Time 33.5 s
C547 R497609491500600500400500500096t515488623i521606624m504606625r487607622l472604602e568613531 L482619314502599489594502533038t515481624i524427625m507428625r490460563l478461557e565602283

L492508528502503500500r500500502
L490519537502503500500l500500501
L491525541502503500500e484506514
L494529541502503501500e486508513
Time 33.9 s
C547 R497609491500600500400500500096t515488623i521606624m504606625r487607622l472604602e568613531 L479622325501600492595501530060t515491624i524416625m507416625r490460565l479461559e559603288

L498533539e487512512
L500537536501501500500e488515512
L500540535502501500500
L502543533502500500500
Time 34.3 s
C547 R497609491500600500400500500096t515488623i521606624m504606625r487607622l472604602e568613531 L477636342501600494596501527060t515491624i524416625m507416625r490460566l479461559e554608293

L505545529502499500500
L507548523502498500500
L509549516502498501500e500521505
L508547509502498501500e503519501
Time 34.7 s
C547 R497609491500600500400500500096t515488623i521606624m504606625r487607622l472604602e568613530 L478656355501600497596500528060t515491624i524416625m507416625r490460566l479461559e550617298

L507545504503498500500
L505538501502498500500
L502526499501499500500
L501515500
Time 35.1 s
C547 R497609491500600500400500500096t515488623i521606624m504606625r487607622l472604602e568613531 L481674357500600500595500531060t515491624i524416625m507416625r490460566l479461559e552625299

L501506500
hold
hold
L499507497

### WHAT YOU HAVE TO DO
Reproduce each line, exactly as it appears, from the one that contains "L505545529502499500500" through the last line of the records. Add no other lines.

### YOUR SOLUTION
L505545529502499500500
L507548523502498500500
L509549516502498501500e500521505
L508547509502498501500e503519501
Time 34.7 s
C547 R497609491500600500400500500096t515488623i521606624m504606625r487607622l472604602e568613530 L478656355501600497596500528060t515491624i524416625m507416625r490460566l479461559e550617298

L507545504503498500500
L505538501502498500500
L502526499501499500500
L501515500
Time 35.1 s
C547 R497609491500600500400500500096t515488623i521606624m504606625r487607622l472604602e568613531 L481674357500600500595500531060t515491624i524416625m507416625r490460566l479461559e552625299

L501506500
hold
hold
L499507497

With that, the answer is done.